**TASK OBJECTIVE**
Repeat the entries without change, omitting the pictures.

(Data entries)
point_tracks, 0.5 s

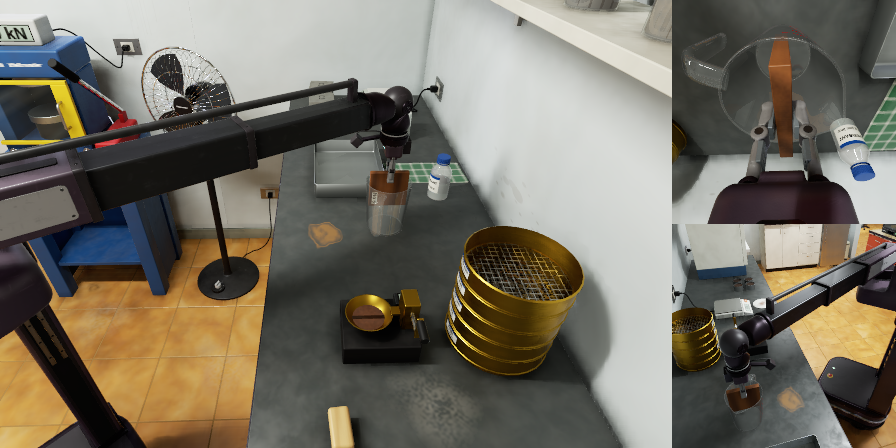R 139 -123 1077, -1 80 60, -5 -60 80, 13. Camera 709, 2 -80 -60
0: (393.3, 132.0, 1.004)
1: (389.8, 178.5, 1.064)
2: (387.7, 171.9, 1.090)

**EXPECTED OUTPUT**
point_tracks, 0.5 s

R 139 -123 1077, -1 80 60, -5 -60 80, 13. Camera 709, 2 -80 -60
0: (393.3, 132.0, 1.004)
1: (389.8, 178.5, 1.064)
2: (387.7, 171.9, 1.090)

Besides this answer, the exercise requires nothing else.